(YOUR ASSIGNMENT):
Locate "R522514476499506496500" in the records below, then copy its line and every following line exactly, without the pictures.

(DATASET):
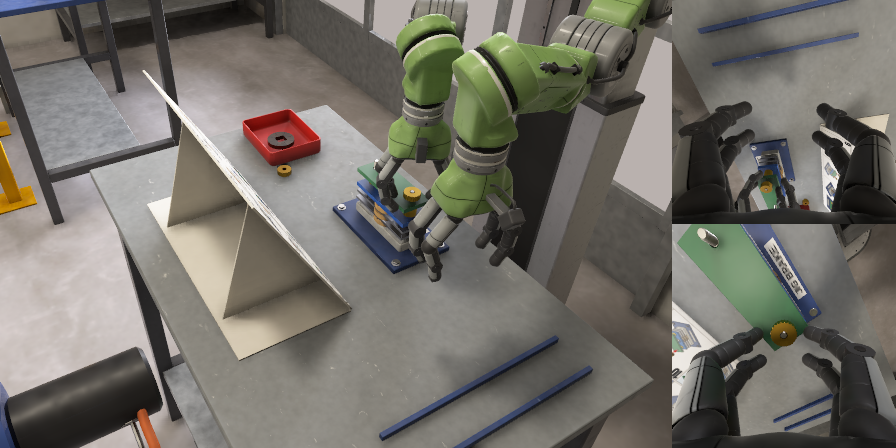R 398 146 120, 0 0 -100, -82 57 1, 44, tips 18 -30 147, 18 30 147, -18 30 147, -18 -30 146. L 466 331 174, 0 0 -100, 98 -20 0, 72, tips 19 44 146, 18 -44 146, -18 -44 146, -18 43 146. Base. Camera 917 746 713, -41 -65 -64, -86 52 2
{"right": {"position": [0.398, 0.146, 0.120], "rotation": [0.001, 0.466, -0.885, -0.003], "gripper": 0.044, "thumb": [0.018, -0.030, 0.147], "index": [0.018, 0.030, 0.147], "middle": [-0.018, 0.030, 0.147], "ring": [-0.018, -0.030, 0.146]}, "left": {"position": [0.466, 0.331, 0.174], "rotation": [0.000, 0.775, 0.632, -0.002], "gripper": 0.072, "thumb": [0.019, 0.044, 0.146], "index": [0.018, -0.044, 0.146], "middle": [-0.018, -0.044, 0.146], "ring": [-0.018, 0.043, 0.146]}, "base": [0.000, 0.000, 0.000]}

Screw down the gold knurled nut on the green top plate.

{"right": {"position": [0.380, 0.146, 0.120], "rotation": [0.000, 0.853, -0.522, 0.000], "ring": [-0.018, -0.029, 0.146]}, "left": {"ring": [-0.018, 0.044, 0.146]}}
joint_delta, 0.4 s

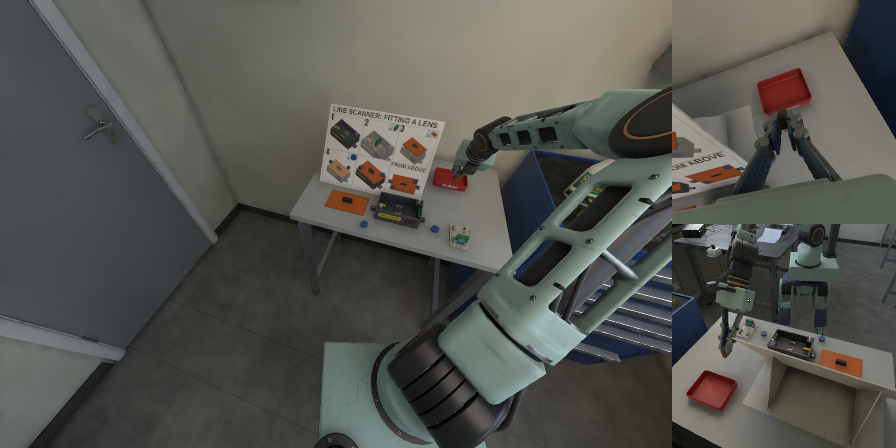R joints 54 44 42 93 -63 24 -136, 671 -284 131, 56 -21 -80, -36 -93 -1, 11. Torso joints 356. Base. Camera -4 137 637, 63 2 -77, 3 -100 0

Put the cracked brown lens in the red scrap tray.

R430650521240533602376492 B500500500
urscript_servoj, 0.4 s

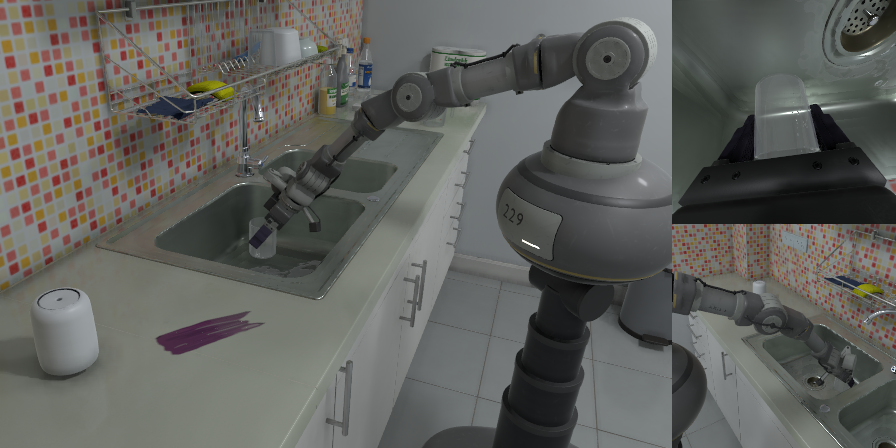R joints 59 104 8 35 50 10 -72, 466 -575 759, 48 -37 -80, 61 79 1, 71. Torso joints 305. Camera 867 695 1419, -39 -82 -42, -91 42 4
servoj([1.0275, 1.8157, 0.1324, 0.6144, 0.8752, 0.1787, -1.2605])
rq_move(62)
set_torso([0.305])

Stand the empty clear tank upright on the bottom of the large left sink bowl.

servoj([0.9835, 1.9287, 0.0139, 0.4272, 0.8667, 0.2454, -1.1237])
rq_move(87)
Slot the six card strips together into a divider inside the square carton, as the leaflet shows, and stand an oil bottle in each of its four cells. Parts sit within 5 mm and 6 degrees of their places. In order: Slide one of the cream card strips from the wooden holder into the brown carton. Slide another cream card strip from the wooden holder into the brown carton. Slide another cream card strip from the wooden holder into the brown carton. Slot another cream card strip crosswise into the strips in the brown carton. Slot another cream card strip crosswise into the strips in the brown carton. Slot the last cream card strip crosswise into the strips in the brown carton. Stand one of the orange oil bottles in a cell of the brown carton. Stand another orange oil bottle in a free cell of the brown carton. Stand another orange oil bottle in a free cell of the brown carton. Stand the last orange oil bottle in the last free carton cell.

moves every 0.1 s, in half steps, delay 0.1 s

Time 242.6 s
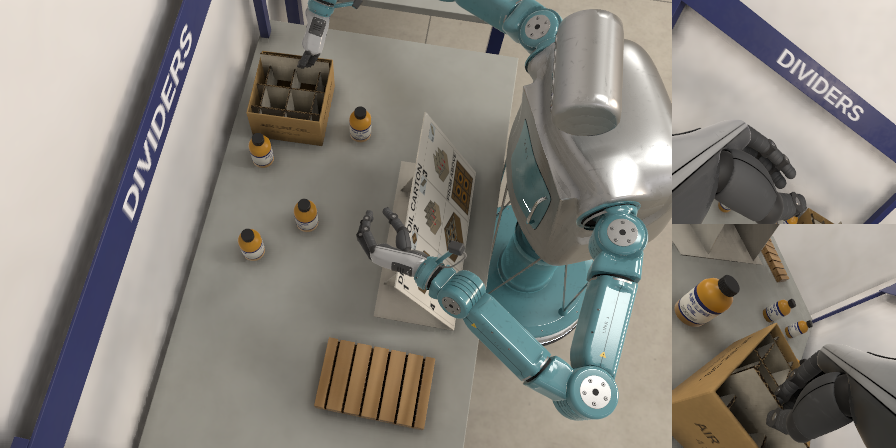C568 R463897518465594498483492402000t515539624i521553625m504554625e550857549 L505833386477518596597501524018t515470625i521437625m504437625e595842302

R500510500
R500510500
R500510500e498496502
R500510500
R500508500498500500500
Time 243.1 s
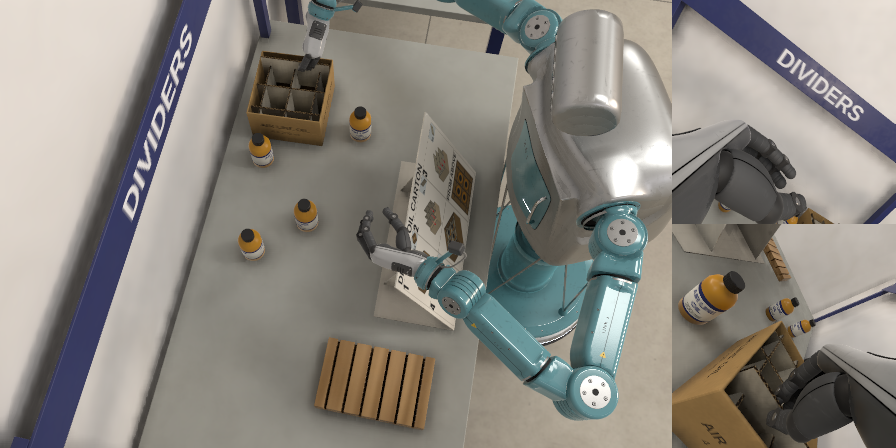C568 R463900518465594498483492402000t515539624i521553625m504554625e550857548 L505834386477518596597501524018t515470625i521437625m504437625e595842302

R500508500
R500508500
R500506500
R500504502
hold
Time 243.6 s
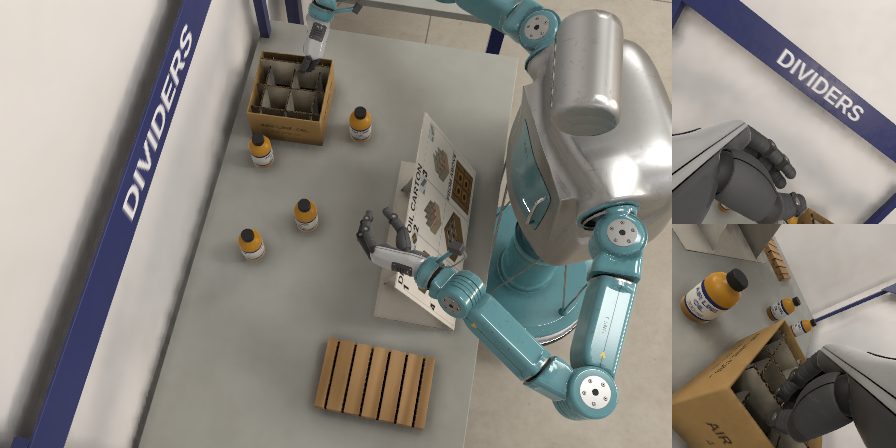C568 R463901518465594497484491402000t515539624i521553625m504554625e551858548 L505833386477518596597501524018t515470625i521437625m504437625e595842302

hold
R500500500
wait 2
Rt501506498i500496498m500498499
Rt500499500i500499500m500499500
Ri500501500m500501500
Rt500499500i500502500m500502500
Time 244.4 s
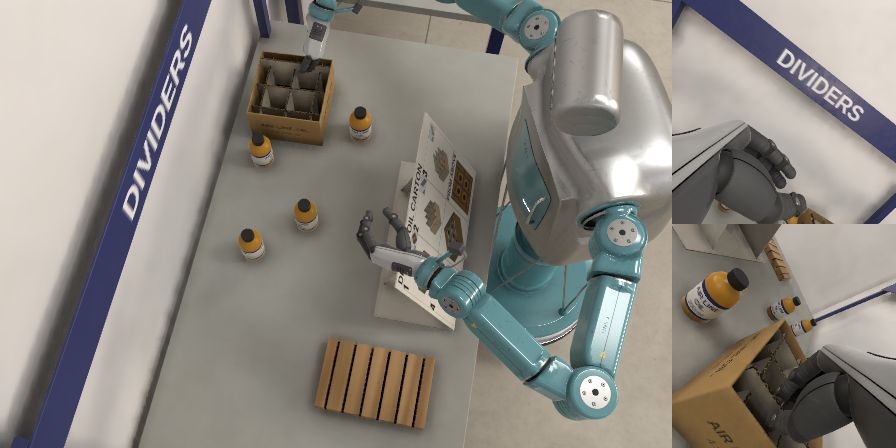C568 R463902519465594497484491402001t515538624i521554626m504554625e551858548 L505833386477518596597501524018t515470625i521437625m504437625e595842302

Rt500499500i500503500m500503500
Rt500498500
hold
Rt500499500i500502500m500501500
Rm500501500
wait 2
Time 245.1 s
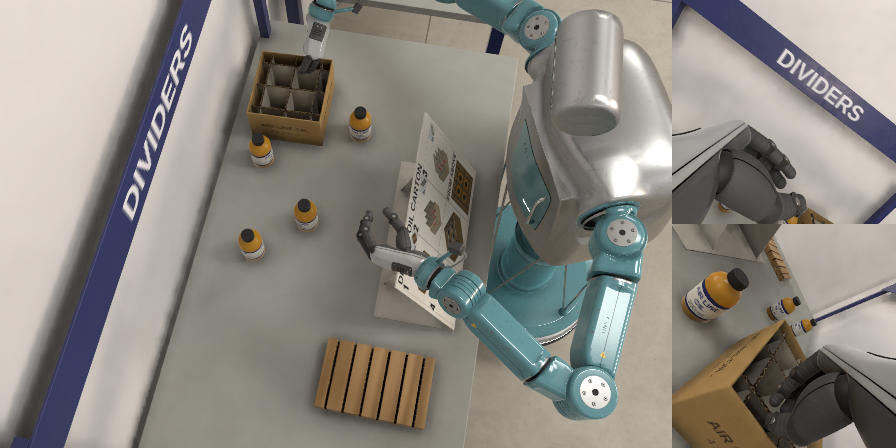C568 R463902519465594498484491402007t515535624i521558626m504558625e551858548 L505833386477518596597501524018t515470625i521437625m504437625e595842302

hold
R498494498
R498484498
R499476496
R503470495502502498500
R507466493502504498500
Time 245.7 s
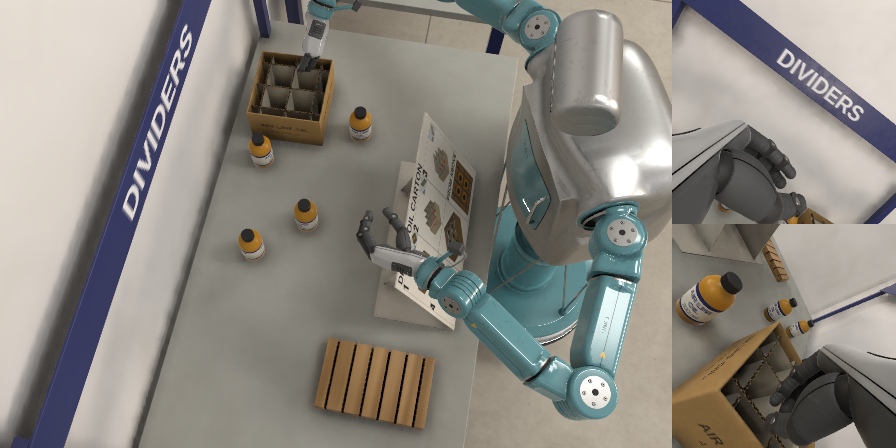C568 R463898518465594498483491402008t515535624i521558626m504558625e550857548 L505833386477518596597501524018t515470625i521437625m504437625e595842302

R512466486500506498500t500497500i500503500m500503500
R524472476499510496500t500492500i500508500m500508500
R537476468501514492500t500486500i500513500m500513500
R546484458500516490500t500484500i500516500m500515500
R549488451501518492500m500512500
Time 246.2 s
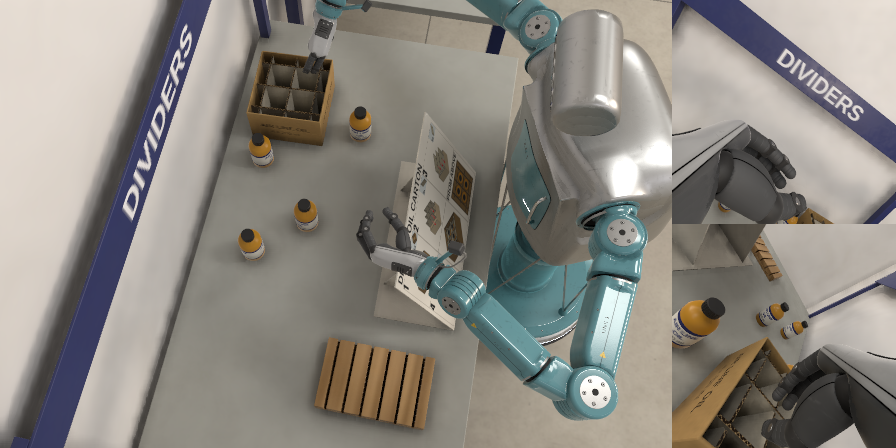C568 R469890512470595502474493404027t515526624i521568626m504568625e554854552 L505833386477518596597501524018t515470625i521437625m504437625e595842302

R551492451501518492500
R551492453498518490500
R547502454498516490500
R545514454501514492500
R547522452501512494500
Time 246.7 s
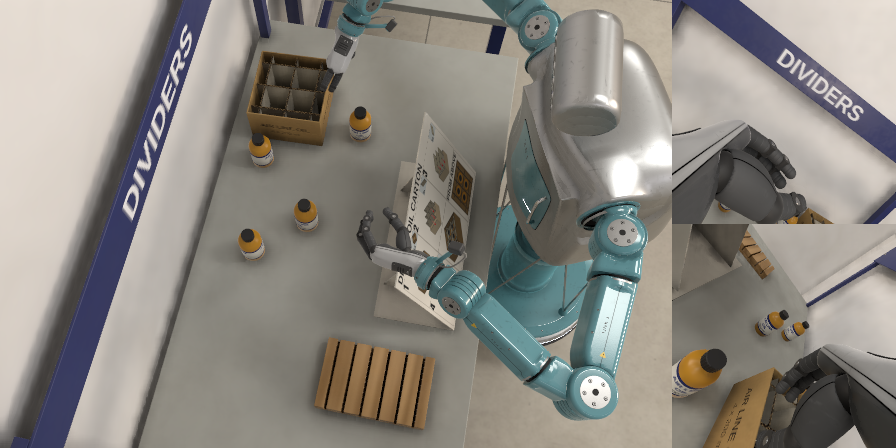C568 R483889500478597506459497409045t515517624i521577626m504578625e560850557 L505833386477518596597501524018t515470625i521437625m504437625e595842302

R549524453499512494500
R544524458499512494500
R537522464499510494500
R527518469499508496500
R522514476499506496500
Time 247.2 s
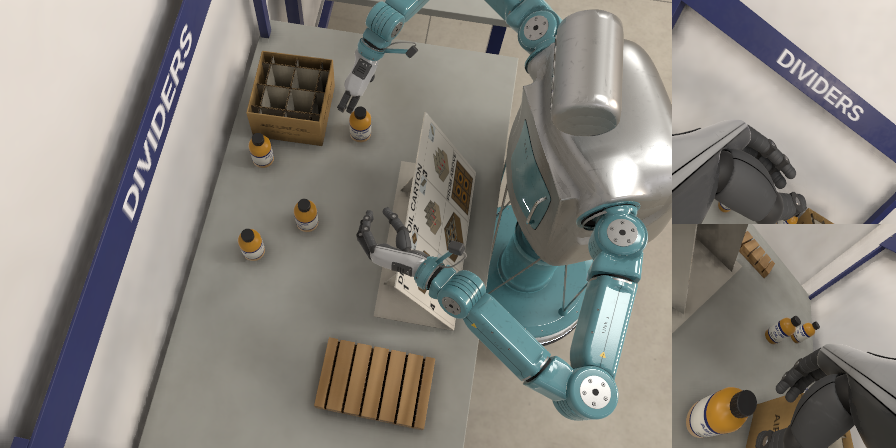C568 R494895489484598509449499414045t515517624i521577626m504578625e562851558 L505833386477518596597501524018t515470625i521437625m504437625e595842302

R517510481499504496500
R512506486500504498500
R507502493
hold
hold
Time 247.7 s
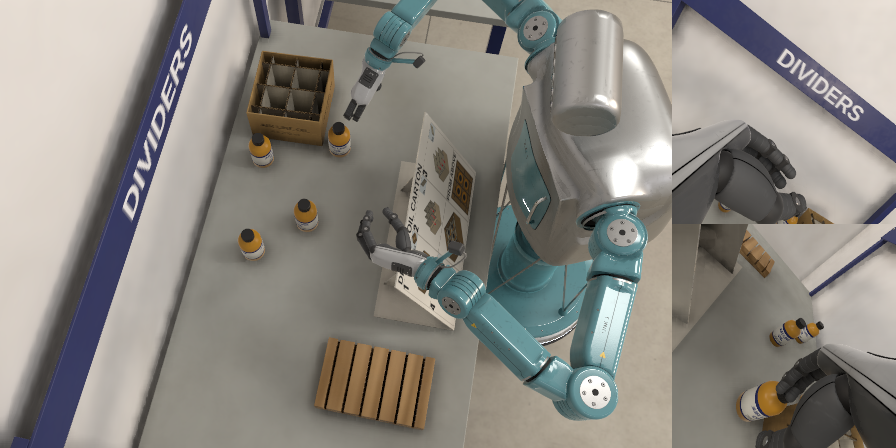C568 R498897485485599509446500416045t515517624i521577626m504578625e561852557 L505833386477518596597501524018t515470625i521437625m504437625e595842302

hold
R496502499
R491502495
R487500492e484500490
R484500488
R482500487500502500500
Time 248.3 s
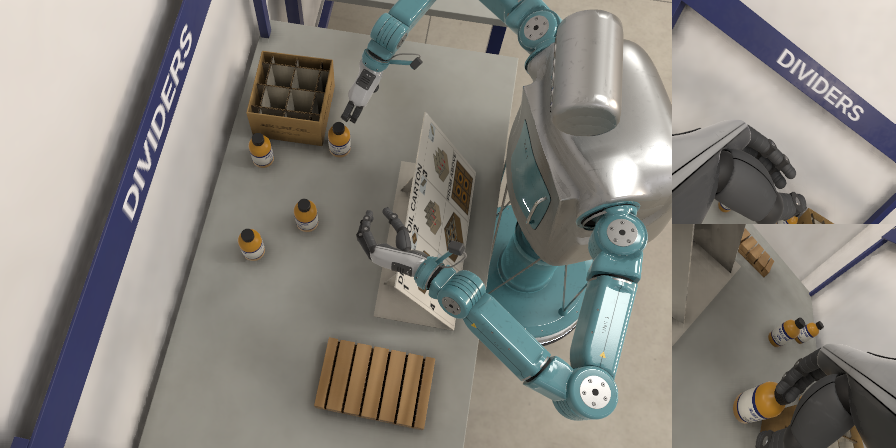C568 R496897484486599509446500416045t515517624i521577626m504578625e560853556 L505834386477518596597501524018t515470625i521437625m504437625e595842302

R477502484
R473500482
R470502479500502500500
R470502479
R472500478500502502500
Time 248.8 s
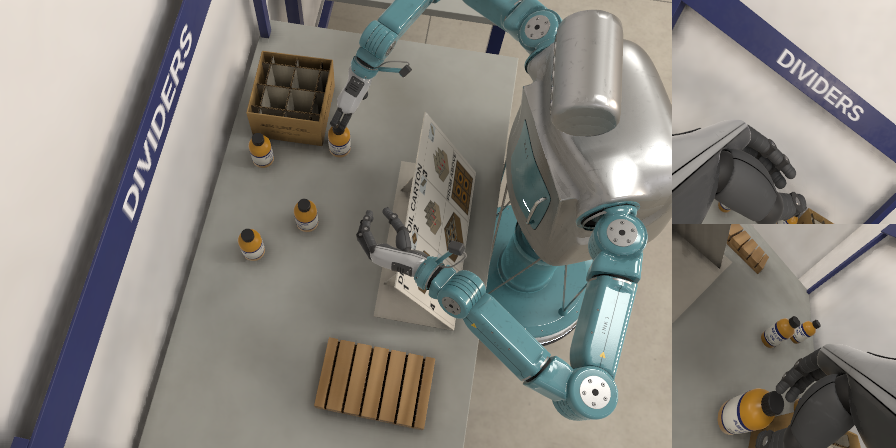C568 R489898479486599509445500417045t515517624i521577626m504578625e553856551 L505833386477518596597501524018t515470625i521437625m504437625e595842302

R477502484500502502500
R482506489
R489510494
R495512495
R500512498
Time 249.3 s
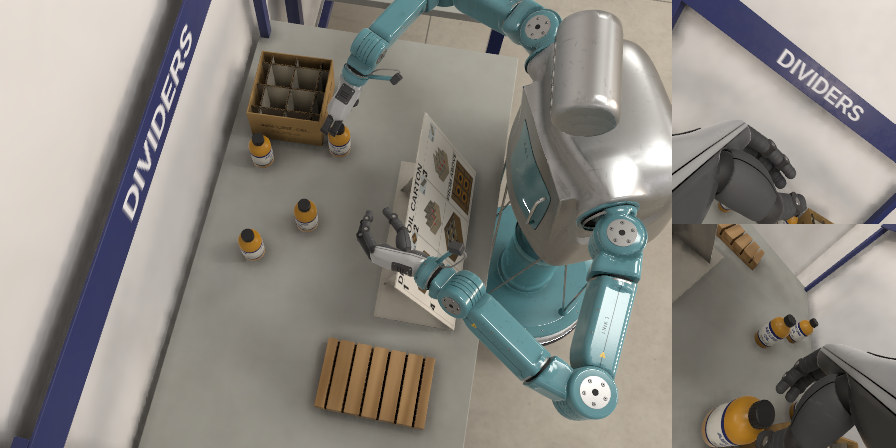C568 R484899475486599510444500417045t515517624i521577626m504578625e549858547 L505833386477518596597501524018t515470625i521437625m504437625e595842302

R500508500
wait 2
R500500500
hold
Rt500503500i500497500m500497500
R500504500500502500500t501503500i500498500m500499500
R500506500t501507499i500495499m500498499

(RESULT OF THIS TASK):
R522514476499506496500
Time 247.2 s
C568 R494895489484598509449499414045t515517624i521577626m504578625e562851558 L505833386477518596597501524018t515470625i521437625m504437625e595842302

R517510481499504496500
R512506486500504498500
R507502493
hold
hold
Time 247.7 s
C568 R498897485485599509446500416045t515517624i521577626m504578625e561852557 L505833386477518596597501524018t515470625i521437625m504437625e595842302

hold
R496502499
R491502495
R487500492e484500490
R484500488
R482500487500502500500
Time 248.3 s
C568 R496897484486599509446500416045t515517624i521577626m504578625e560853556 L505834386477518596597501524018t515470625i521437625m504437625e595842302

R477502484
R473500482
R470502479500502500500
R470502479
R472500478500502502500
Time 248.8 s
C568 R489898479486599509445500417045t515517624i521577626m504578625e553856551 L505833386477518596597501524018t515470625i521437625m504437625e595842302

R477502484500502502500
R482506489
R489510494
R495512495
R500512498
Time 249.3 s
C568 R484899475486599510444500417045t515517624i521577626m504578625e549858547 L505833386477518596597501524018t515470625i521437625m504437625e595842302

R500508500
wait 2
R500500500
hold
Rt500503500i500497500m500497500
R500504500500502500500t501503500i500498500m500499500
R500506500t501507499i500495499m500498499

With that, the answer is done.